Лоцман кембрийского моря - страница 166

— Сейчас я докажу тебе, Савватей Иванович, про одного парня! Он жил в тайге до семнадцати лет, и даже старше меня, и хотел учиться. Один раз он ушел учиться, но еще мал был и обмерз. Его принесли домой дорожные люди. Другой раз убежал, опять обмерз и долго болел. Третий раз — ушел.

Ваня выбрасывал из костра черные скелеты и подкладывал свежее топливо. Жирный костер жарко пылал, и запах от него был как от горящей шерсти. Женя с удовлетворением взирал на обнадеживающую картину. Ваня бросил чай в бурлящую воду и снял ведерко. Он налил первую кружку Савве, вторую — Жене, третью — себе. Все чуть не залпом пили кипяток, после трех дней без горячего, — да и холодной пищи не хватало.

Но когда Женя в который раз протянул пустую кружку, Ваня кратко сказал:

— Рассказывай.

Женя заговорил мечтательно:

— Хорошо! Сторожа ночью девки сторожили!

— Какого сторожа?

— Васю. А платил сторожу совет. А Вася увлекался ученьем так, что «предела и края не было его силам», сам сказал. Он хотел бы учиться все сутки без отдыха.

И все говорили ему: «Умрешь. Что же, ты пришел — был здоровым парнем, а теперь одни кости у тебя остаются».

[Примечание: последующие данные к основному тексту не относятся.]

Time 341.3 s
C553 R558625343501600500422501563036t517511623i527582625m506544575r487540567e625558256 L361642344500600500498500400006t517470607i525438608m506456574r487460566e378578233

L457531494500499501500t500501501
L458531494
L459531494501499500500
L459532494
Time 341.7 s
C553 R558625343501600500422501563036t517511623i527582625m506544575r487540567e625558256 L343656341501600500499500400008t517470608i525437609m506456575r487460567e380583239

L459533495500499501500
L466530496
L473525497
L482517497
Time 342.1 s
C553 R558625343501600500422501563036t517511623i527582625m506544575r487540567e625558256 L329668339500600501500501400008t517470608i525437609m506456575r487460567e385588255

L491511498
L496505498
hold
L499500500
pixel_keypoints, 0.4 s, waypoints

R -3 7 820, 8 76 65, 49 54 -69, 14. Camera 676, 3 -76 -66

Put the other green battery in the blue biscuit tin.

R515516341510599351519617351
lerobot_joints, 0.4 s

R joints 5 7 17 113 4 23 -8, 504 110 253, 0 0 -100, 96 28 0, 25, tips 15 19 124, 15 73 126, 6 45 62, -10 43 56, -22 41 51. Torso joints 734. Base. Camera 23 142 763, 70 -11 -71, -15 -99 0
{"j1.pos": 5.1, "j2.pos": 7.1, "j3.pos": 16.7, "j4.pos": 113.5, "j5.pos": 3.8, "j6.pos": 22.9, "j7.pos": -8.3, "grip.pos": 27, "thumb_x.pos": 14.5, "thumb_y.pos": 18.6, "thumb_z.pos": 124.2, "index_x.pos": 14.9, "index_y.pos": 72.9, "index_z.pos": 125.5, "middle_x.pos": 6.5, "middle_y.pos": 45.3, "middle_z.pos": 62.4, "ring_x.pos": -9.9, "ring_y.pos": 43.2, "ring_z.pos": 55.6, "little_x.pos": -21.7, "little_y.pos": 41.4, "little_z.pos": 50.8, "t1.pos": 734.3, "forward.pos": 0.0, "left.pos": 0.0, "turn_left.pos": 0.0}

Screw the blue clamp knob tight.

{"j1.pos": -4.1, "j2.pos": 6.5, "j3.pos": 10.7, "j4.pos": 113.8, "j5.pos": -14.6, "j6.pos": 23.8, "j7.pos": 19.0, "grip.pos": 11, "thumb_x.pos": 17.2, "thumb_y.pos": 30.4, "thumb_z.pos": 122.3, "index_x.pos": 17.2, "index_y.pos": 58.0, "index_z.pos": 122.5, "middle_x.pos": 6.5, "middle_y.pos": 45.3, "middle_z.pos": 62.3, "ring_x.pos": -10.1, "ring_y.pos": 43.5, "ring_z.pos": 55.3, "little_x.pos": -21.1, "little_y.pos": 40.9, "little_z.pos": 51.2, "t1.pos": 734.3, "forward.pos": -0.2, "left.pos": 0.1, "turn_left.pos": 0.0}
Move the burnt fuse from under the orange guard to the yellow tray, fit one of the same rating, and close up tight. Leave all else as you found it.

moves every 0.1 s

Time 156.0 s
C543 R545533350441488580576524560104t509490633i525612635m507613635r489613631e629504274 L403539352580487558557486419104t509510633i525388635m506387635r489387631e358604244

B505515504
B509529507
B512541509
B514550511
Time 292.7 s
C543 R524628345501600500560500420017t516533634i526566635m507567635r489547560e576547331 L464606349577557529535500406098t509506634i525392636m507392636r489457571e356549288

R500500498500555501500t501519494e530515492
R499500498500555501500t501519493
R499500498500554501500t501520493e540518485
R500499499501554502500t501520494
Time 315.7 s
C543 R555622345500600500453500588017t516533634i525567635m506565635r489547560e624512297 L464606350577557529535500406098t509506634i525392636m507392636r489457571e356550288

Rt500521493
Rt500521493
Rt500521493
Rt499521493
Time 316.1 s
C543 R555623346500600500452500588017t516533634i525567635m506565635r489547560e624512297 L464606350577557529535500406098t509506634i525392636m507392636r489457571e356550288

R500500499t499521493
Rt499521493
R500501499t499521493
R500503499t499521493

За восемь месяцев ученья он потерял тридцать фунтов и не испытал удовольствия выспаться ни в одну ночь. Ему страшно было уходить в сон и переставать учиться.

Окончилась школа — поехали праздновать. Поплыли на большой реке, перевалили на другую реку. С той реки на третью реку, после — на четвертую, свою родную реку. Поплыли до большого села, от села — на пароходе. Но денег мало было у всех учеников, скоро сошли с парохода в тайге.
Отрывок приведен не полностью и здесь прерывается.